Fig. 7 is an example of the transposition structure of a superconducting coil described in Fig. 1 of Patent Reference 1. In Fig. 7, for winding three superconducting wires 3a superposed in the radial direction of the coil by winding in the direction of bobbin 1a - bobbin 1b, at the start of the coil on the 1a side of bobbin, the superconducting wires 3a are wound for multiple layers and from the internal diameter of the coil, for example, in the order of (A1, A2, and A3) not shown, and at the transposition part 2b at the end of the coil, at first (A3) is bent at the following turn, and the transposition work is carried out on (A2, and A1) in the same manner, so that at the end of the coil on the 1b side of the bobbin, the coil will be arranged for example in the order of (A3, A2, and A1). By making the arrangement described above, the number of transposition parts and bending of coil will be reduced in comparison with the prior transposition structure described in Fig. 4 of Patent Reference 1 and the work will be considerably simplified thereby.
Regarding an example of the structure mentioned above on a number of coil layers equal to an integral multiple of four times the number of superconducting wires arranged in parallel (4 times the number of wires), the description is omitted here (for the details, see Patent Reference 1.).
The adoption of a transposition structure as described in the Patent Reference 1 mentioned above will enable to make the inductance and current distribution for the respective superconducting wires constituting the conductor uniform. This will enable to increase current capacity by increasing the number of superconducting wires arranged in parallel and to eliminate additional losses due to the increased number of superconducting wires in parallel.
We will describe below the prior art related with the oxide superconducting wire material (high temperature superconducting wire). One of possible preferable high-productivity methods of producing high-temperature superconductor elements is, for example, that of forming a film of oxide superconducting material on a flexible tape substrate. And production methods based on the vapor phase deposition method such as laser ablation method, CVD method, etc. are now being developed. Oxide superconducting wires made by forming an oxide superconducting film on the tape substrate as described above have an exposed superconducting film on the outermost layer, and no stabilization treatment has been applied on the surface of the exposed side. As a result, when a relatively strong current is given to such an oxide superconducting wire, the superconducting film transits locally from the superconducting state to the normal conducting state due to the local generation of heat, resulting in an unstable transmission of current.
For the purpose of solving the problems mentioned above, and providing an oxide superconductor having a high critical current value, capable of transmitting current with stability and whose stability does not deteriorate even after an extended period of storage and the method of producing the same, the Patent Reference 2 discloses a following tape-shaped superconducting wire.

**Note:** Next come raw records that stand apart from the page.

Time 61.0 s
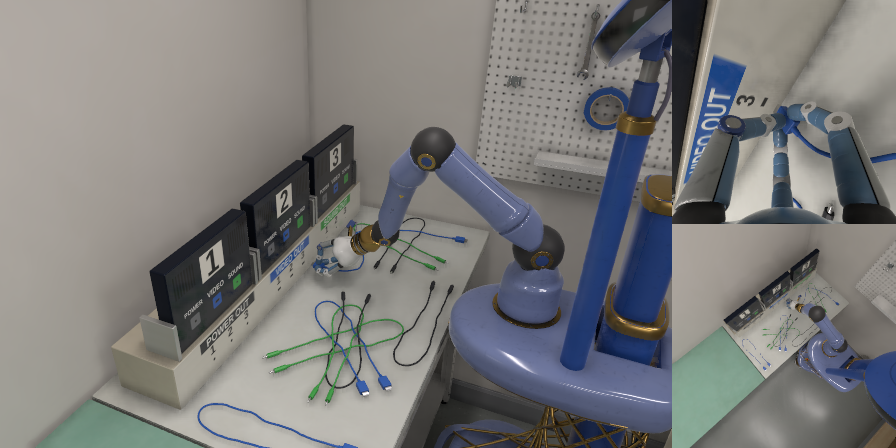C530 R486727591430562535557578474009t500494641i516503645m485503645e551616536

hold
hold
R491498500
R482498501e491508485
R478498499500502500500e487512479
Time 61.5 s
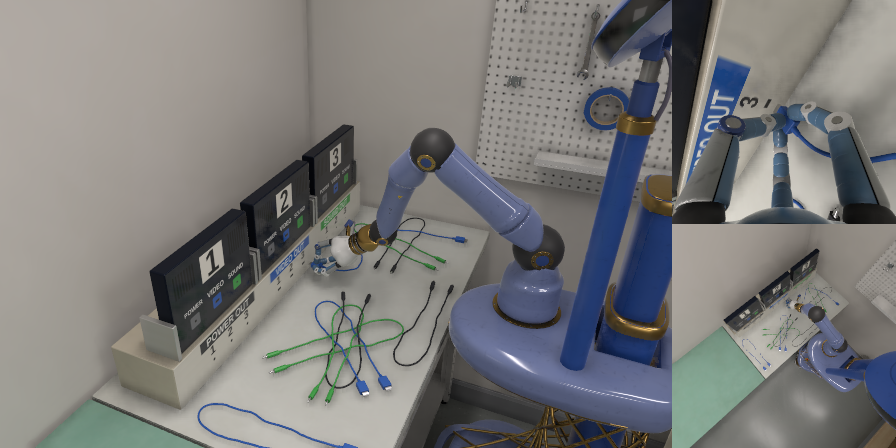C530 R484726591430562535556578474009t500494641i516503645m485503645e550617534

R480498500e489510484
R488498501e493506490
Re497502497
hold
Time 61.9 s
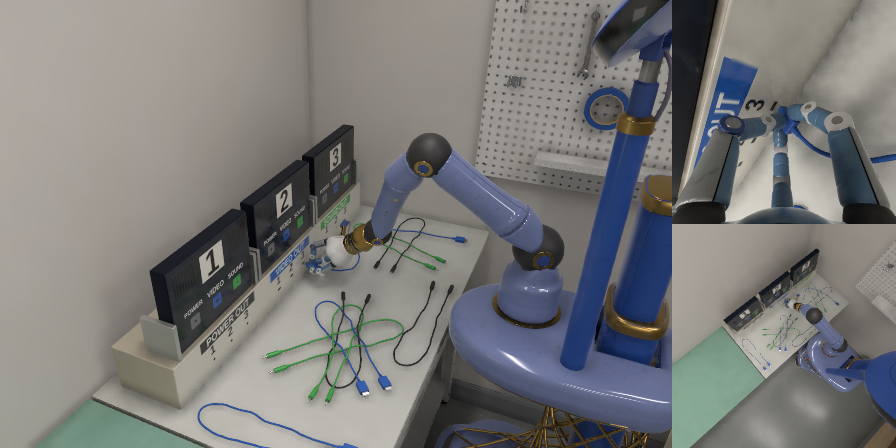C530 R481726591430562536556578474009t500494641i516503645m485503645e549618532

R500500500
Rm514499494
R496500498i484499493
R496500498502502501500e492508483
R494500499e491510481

Specifically, "a superconducting wire comprises of an intermediate layer formed on a flexible tape substrate, an oxide superconducting film formed on the intermediate layer, and a gold or silver film (a metal normal conduction layer) 0.5µm or more thick formed on the oxide superconducting film." And example of embodiment described in Patent Reference 2 reads as follows. "On "Hastelloy" tape serving as the substrate, an yttria stabilized zirconia layer or magnesium oxide layer is formed as an intermediate layer. On top of this layer, Y-Ba-Cu-O oxide superconducting film is formed. And on this layer, a gold or silver coating film is formed."
However, when mass-produced tape-shaped superconducting wires like the ones described in Patent References 2 mentioned above are used in an AC device, the AC loss that develop in the superconducting wires will be, due to the form anisotropy of flat tapes, dominated by those in the perpendicular magnetic field acting in the perpendicular direction upon the flat surface of the tape,and thus the AC losses increase. In addition, there is a problem with regard to the transposition structure. In order to solve these problems, some inventors of the present application of invention have disclosed the following superconducting wire materials and a superconducting coil based on the same materials in a related application that is an international application (PCT/JP2004/009965)(US national phase application s/n 10/514,194).
Fig. 6 shows a superconducting wire material disclosed in Fig. 1 of the international application mentioned above. Specifically, the international application has objects of "providing a superconducting wire capable of suppressing AC loss and a low-loss superconducting coil made from this superconducting wire having a simple structure without transposition, capable of canceling interlinkage magnetic flux due to the perpendicular magnetic field to the wire, and capable of suppressing the circulating current within the wire due to the perpendicular magnetic field and making shunt current uniform so that the losses may be limited." The international application, as shown in Fig. 6, further discloses: "a simple coil structure without transposition wherein a superconducting film formed on the substrate 31 is transformed into a tape to make a superconducting wire material, the superconducting film part constituting at least a superconducting layer 33 is slit to form slits 35 and to separate electrically the same into a plurality of superconducting film parts respectively having a rectangular section and arranged in parallel to form parallel conductors, in other words parallel conductors constituted by arranging a plurality of element conductors, and the superconducting coil constituted by winding the superconducting wire material has, in view of the structure or arrangement of said superconducting coil, a coil structure containing at least partially a part wherein the perpendicular interlinkage magnetic flux acting among various conductor elements 30 of said parallel conductors by the distribution of the magnetic field generated by the superconducting coils acts to cancel each other is provided."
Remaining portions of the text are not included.